What is Acceptance and Commitment Therapy?
Acceptance and Commitment Therapy (ACT) can help you to cultivate a rich and meaningful life, by accepting what is beyond your control and committing to actions that are in line with your values.
ACT can help you to increase your psychological flexibility, allowing you to break free from patterns where you feel stuck, and consciously engage in behaviours that will propel your life forward, towards living more fully as the kind of person that you’d like to be.
While many people wish to completely eliminate or avoid painful thoughts and feelings, efforts to do so are usually short-lived – as negative feelings always return.
Additionally, spending energy trying to control or avoid negative feelings can actually amplify them in the long term, and the side effects can diminish your quality of life. For example, the more you fear something (and avoid it) the longer you tend to struggle with it, and the worse your anxiety gets over time.
Alternatively, Acceptance and Commitment Therapy can teach you how to change your relationship with these painful thoughts and feelings so that they have less impact and less influence over you, empowering you to re-focus on moving towards who and what is important to you.
How does Acceptance and Commitment Therapy (ACT) work?

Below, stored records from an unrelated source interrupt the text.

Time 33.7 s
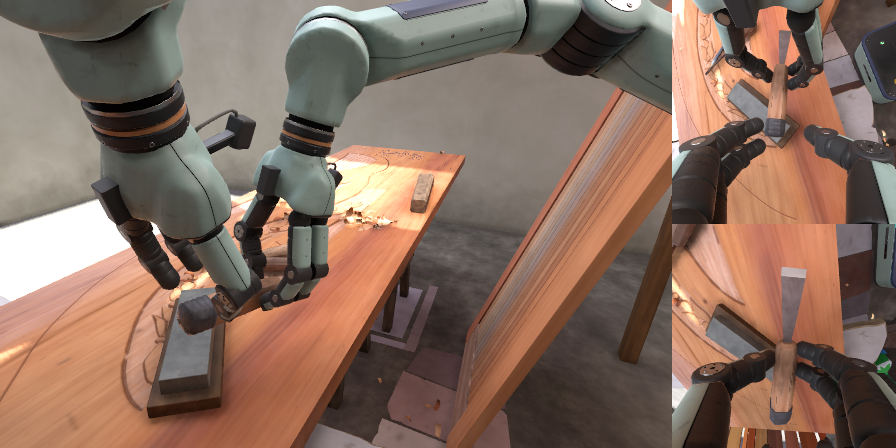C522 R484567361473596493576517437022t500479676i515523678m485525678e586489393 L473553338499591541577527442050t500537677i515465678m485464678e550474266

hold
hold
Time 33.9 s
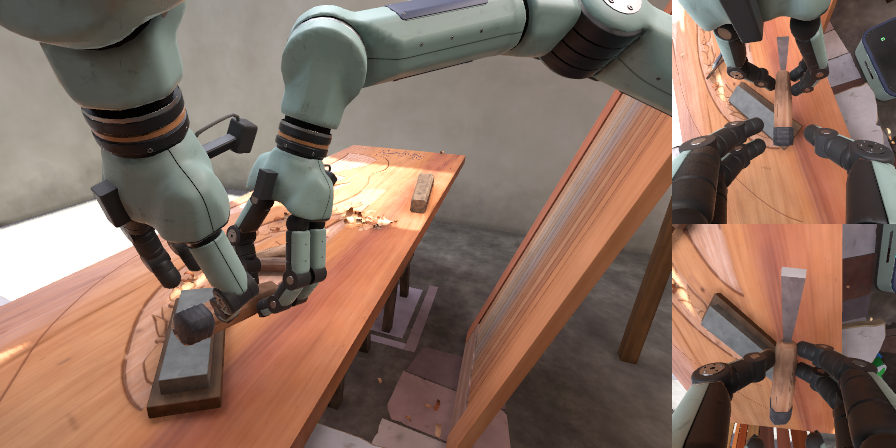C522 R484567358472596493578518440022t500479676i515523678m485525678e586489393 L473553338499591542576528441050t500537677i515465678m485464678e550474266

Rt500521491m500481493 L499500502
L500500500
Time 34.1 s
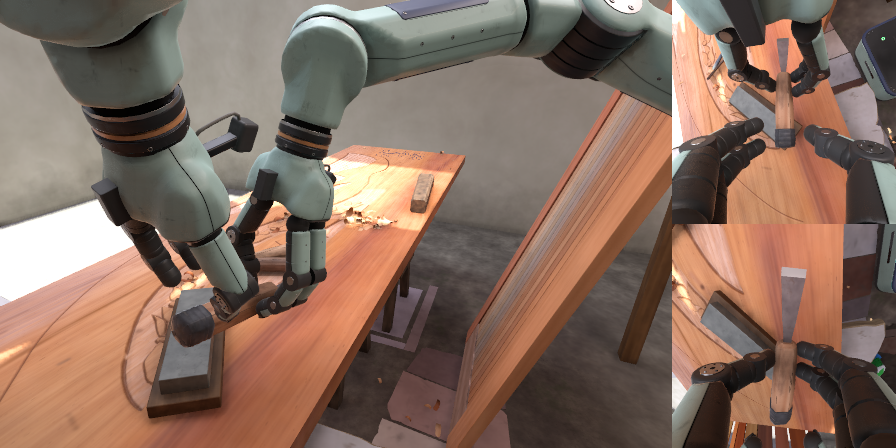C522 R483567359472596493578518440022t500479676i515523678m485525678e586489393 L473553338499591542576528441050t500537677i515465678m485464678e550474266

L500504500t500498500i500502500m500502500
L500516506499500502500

Acceptance and Commitment Therapy (ACT) focuses on six main processes:
Acceptance:
Making room for whatever shows up in one’s internal, private experience, be it thoughts, feelings, sensations, memories, or urges. Letting these experiences come and go, and be as they are, instead of fighting against them. By dropping the struggle, you can refocus on connecting to what’s most important to you.
Cognitive Defusion:
Being able to relate to unhelpful thoughts and beliefs in a new way, such as observing them without getting caught up in them, or letting them go. It involves seeing thoughts for what they are, not what they say they are. We can learn to notice thoughts as words or mental images, without acting on them.
Present Moment:
ACT teaches flexible engagement with moments in the “here and now”, from a place of openness and curiosity.
The Observing Self:
One part of our mind is often busy with mental activities such as thinking, judging, planning, worrying, etc., while another part of our mind is able to notice and observe these mental functions.
The part that notices our thoughts, as well as our feelings and bodily sensations, is called the Observing Self. The Observing Self is pure awareness. Pure awareness allows us to take space from painful thoughts and feelings, so that we have more freedom to choose how to respond in a given moment (rather than react).
Values:
Our heart’s deepest desires for what we want our life to stand for, and what kind of person we want to be. The types of relationships that we want to cultivate.
The direction we want our life to go in. There are no right or wrong values, they are freely chosen, moment to moment by each person. It is not “I should do…” it is “I want to do….”
Committed Action:
When we are clear on what is important to us, we can take steps towards that. We can set small, medium, and long-term goals, and build up patterns of behaviour that will take us in the desired direction, in terms of how we want to live our life.
Committed action is difficult, it often means facing what we have avoided. However, it is meaningful, in that it allows us to move forward, according to what we value.
What sort of problems can ACT help with?
ACT is for anyone who wants to reduce their psychological suffering and increase their well-being.
ACT can be used in individual therapy, couples therapy, group therapy, workplace training, and many other settings.